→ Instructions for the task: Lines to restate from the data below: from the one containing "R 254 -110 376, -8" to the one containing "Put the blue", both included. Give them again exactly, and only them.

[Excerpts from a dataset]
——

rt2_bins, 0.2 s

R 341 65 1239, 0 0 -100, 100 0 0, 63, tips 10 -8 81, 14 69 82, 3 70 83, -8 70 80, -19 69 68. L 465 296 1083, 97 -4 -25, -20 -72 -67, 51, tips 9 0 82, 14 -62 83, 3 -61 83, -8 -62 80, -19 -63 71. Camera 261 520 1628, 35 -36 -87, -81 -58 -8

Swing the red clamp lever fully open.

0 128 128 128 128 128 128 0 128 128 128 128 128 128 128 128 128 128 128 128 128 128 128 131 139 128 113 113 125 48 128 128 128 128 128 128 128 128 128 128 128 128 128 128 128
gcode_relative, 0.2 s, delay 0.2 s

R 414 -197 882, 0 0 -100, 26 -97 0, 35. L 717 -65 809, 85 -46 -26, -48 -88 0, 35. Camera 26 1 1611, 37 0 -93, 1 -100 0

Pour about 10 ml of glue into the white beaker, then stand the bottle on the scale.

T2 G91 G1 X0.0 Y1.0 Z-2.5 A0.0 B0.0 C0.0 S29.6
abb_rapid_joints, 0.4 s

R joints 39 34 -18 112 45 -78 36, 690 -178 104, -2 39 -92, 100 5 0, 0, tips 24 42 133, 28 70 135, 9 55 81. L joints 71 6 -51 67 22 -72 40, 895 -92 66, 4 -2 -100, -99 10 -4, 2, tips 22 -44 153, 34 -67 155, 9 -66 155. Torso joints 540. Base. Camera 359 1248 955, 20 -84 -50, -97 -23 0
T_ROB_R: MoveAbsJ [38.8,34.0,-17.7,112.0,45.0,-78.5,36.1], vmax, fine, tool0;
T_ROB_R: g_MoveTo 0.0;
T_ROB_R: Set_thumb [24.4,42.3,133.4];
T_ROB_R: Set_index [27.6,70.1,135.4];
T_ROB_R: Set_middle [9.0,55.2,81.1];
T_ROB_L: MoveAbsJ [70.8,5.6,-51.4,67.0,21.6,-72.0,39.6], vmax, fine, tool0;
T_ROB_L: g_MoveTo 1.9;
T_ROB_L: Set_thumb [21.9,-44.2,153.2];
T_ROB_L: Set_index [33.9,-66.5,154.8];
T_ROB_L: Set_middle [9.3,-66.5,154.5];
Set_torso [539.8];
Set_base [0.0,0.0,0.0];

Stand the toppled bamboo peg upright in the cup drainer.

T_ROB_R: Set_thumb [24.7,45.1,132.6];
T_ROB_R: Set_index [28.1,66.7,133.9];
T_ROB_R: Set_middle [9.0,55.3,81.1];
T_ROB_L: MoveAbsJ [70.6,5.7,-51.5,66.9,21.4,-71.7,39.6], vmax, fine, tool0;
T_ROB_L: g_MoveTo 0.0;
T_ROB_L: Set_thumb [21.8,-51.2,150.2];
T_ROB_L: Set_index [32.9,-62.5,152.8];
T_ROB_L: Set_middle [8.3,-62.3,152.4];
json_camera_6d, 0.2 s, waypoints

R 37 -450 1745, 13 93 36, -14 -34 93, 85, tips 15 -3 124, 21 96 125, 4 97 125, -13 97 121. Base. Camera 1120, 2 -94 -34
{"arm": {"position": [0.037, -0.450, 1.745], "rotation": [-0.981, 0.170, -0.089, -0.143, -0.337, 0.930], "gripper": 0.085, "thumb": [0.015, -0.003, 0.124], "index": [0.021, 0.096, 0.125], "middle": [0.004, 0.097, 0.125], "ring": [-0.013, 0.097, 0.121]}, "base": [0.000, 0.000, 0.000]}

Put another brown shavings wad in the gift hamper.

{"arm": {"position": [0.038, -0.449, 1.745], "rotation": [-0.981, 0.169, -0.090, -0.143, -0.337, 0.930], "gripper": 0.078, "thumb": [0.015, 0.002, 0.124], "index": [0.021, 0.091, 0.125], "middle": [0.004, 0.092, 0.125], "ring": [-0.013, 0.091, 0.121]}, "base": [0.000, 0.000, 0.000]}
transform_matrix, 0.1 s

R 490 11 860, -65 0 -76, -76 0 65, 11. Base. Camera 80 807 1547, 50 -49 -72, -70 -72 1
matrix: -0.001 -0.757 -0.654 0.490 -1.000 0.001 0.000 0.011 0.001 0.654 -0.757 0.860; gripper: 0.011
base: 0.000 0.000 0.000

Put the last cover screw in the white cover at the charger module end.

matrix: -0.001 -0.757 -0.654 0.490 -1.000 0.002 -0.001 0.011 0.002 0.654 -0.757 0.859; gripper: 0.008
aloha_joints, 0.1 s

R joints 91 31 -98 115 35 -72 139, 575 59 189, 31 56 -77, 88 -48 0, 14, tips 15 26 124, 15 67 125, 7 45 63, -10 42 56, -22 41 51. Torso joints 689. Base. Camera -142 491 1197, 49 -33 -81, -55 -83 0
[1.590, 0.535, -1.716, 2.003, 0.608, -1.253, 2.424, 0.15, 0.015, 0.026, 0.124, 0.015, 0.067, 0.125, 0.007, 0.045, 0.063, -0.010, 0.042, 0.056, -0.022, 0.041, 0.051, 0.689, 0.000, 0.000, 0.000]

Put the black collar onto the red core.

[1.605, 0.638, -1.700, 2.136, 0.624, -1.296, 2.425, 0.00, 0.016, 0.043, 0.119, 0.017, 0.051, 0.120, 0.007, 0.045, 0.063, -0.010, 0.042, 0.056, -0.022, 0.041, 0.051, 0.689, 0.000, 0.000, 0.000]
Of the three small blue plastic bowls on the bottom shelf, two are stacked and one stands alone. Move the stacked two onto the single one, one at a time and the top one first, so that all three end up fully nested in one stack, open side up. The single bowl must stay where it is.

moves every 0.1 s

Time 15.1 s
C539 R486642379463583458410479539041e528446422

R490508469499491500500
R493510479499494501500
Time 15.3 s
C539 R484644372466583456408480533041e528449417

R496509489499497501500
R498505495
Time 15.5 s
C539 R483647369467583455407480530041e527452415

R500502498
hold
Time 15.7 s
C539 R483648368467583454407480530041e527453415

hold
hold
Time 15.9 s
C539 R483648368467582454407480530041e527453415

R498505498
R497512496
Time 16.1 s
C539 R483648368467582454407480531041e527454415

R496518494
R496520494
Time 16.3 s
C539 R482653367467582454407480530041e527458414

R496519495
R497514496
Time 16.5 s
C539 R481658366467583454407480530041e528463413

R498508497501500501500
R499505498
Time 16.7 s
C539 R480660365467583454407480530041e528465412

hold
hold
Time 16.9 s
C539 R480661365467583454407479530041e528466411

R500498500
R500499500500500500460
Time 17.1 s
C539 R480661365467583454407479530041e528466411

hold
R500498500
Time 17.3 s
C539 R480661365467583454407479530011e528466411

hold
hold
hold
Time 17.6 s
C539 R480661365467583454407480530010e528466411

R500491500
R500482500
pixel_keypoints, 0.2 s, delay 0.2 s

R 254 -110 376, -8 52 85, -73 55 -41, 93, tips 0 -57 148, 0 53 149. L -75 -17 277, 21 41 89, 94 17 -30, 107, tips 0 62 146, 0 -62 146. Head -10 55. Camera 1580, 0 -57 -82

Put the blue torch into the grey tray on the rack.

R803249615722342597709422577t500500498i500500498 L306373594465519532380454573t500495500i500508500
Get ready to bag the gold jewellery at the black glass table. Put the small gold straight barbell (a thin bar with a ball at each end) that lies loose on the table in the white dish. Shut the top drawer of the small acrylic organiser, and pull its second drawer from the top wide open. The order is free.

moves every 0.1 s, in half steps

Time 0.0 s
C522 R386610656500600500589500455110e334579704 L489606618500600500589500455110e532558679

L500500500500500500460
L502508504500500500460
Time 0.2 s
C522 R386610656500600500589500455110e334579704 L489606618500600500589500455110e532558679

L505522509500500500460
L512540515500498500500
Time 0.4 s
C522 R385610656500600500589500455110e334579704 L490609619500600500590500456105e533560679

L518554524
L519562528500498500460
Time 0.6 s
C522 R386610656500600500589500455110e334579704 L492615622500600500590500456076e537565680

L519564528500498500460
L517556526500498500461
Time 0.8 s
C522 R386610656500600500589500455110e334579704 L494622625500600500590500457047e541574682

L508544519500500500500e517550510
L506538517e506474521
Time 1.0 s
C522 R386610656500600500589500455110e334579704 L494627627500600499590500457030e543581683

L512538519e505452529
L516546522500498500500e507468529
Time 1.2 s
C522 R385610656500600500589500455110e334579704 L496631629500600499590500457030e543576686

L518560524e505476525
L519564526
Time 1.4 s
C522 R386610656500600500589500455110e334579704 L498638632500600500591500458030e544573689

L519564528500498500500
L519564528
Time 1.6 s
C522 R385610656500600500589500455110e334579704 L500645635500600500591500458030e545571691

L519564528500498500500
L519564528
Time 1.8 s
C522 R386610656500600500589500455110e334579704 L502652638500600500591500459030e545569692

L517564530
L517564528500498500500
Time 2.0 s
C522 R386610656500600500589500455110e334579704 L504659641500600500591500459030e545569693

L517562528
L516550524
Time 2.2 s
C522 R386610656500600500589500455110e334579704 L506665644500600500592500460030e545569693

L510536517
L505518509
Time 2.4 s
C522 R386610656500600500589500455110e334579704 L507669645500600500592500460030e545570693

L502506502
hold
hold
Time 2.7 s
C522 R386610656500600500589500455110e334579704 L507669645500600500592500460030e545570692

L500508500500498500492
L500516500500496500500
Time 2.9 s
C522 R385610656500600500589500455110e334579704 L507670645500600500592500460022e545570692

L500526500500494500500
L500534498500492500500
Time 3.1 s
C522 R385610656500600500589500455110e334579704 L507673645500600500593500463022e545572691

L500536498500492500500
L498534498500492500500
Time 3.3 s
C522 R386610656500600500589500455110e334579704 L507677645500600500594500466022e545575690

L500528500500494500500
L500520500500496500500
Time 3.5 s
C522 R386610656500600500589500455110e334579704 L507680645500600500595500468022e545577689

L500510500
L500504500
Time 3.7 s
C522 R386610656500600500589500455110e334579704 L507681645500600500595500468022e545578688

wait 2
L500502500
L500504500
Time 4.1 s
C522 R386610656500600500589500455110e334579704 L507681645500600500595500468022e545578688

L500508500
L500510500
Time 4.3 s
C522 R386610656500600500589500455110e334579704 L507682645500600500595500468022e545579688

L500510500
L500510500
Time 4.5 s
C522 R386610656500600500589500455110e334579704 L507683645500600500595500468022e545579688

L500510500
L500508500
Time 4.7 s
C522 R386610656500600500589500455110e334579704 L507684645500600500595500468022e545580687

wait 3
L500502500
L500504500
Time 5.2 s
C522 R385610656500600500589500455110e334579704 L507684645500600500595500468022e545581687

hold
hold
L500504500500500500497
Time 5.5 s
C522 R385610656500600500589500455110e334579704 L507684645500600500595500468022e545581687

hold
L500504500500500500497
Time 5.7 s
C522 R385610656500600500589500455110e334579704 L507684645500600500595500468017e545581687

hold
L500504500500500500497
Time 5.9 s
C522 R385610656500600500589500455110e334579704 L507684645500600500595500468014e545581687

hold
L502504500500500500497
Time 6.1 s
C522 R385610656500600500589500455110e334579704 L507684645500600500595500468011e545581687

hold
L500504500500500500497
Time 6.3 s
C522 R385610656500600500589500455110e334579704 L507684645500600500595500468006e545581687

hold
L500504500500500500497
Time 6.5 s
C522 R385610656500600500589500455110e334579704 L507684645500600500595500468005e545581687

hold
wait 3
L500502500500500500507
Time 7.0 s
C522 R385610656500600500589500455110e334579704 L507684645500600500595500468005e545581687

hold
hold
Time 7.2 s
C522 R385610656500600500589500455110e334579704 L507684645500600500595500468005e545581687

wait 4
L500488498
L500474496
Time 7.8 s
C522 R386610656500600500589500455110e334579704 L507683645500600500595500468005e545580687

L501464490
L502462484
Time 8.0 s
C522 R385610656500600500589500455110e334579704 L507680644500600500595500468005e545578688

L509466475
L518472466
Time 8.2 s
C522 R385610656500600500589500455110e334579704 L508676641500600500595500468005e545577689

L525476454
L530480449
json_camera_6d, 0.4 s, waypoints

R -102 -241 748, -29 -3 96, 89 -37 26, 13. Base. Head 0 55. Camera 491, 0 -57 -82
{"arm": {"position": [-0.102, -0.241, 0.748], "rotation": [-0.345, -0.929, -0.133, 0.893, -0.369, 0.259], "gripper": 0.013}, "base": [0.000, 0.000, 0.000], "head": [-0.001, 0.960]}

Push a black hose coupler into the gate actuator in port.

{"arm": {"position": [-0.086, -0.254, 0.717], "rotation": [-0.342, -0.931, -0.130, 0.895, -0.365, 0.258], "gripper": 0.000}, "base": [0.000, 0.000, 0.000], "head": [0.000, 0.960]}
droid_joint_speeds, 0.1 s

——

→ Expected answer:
R 254 -110 376, -8 52 85, -73 55 -41, 93, tips 0 -57 148, 0 53 149. L -75 -17 277, 21 41 89, 94 17 -30, 107, tips 0 62 146, 0 -62 146. Head -10 55. Camera 1580, 0 -57 -82

Put the blue torch into the grey tray on the rack.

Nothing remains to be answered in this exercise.